Command line arguments
The subpatch command line tool uses the common argument structure with multiple
arguments and one command. It is the same as other popular tools like git
or
docker
. Examples:
subpatch status
subpatch add <url> -r <revision>
Here status
and add
are commands and -r <revision
is an optional
argument.
subpatch uses the argparse module of python. So the following commands are equivalent:
subpatch add -r=<revision> <url>
subpatch add -r<revision> <url>
subpatch add -r <revision> <url>
subpatch add <url> --revision=<revision>
subpatch add <url> --revision <revision>
subpatch status
subpatch status
Show the current state of all subprojects in the superproject. Much like
git status
.
subpatch add
subpatch add <url> [<path>] [--revision | -r <revision>]
Add the subproject at url
at the optional path
in the current repository.
Currently url
can only point to a git repository. Other subproject types
are not supported yet.
The path
is optional. If it's omitted the canonical subproject name is used.
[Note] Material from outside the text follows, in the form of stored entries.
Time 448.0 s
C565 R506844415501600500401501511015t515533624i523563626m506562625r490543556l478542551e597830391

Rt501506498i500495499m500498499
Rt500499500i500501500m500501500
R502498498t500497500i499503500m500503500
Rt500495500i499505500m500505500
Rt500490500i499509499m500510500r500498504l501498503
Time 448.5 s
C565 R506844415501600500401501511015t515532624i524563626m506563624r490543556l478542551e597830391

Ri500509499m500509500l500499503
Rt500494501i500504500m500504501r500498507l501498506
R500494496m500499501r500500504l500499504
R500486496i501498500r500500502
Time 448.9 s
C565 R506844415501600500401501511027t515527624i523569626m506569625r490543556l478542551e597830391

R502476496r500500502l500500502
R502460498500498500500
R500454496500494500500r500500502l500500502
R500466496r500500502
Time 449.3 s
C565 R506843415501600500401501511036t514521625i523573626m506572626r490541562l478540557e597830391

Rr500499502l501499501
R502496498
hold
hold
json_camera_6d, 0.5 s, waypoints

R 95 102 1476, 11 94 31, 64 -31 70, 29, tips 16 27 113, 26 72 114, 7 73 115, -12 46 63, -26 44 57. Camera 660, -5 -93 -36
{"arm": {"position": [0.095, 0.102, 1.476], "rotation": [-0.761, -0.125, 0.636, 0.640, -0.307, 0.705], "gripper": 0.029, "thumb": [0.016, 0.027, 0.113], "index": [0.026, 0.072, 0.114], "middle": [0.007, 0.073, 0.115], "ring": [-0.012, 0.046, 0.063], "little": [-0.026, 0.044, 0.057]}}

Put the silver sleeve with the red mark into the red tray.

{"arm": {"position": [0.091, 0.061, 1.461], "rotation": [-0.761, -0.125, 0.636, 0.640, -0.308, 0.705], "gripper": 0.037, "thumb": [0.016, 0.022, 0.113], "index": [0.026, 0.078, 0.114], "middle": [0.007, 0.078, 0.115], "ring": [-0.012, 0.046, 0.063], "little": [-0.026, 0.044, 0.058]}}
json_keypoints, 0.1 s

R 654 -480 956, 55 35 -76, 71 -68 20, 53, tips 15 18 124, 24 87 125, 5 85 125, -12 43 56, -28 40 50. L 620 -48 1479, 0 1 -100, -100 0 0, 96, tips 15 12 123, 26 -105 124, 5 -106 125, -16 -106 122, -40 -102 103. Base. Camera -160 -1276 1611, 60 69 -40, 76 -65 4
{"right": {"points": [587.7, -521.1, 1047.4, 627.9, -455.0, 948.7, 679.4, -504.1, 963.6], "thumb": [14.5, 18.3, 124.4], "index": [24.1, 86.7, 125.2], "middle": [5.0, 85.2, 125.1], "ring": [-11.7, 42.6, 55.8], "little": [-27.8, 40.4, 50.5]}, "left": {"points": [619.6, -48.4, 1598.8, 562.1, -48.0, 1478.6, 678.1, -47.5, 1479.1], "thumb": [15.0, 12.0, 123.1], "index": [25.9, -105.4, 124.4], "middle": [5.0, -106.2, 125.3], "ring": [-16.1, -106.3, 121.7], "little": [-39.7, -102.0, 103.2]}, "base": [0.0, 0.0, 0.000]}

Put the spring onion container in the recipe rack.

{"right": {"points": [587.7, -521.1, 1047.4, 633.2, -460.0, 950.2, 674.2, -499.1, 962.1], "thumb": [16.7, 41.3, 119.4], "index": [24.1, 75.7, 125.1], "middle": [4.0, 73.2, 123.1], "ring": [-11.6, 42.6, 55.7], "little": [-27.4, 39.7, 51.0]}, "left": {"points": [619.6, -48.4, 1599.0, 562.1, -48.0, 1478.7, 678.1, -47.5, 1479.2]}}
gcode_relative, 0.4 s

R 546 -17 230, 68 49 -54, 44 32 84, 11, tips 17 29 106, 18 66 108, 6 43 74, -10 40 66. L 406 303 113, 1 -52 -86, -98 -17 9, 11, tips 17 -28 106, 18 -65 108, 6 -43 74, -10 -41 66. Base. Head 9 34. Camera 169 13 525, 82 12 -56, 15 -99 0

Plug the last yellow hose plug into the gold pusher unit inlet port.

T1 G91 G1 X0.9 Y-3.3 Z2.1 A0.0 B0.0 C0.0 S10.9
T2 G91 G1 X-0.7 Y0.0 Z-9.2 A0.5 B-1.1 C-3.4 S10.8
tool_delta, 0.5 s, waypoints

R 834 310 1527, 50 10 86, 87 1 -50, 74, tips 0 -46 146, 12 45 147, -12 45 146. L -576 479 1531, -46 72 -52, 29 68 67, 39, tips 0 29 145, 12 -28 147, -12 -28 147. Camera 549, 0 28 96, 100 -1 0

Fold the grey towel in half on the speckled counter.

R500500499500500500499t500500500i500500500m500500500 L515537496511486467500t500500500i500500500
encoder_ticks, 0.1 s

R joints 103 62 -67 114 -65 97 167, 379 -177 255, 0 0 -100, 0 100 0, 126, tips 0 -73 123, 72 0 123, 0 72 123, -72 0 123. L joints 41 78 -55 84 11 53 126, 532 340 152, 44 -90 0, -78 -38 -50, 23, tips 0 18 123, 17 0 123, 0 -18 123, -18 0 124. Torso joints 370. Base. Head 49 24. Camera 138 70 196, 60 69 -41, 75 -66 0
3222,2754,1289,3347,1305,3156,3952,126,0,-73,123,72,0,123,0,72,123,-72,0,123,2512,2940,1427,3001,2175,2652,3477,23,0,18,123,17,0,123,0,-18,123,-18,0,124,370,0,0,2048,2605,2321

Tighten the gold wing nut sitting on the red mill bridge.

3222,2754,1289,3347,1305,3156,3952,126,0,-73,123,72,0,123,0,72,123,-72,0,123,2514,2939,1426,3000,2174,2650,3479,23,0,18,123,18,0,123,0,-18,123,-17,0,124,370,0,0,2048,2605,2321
It's mostly the last folder name in the url
. If path
is provided it can
include also sub directories.
If no --revision
argument is given, subpatch uses the remote default branch
for git repositories. It's mostly the main
branch, but the remote repository
can configured also different branches as the default HEAD
.
-r,--revision
: Specify the revision of the subproject that should be included
in the superproject. For git repositories it can be a branch name, a tag name
or a commit id. For performance you should give a branch name or tag name. The
git protocol allows to clone a single branch or tag efficiently. For git commit
ids subpatch needs to download the whole repository including all branches,
tags and the complete history instead of just a single revision.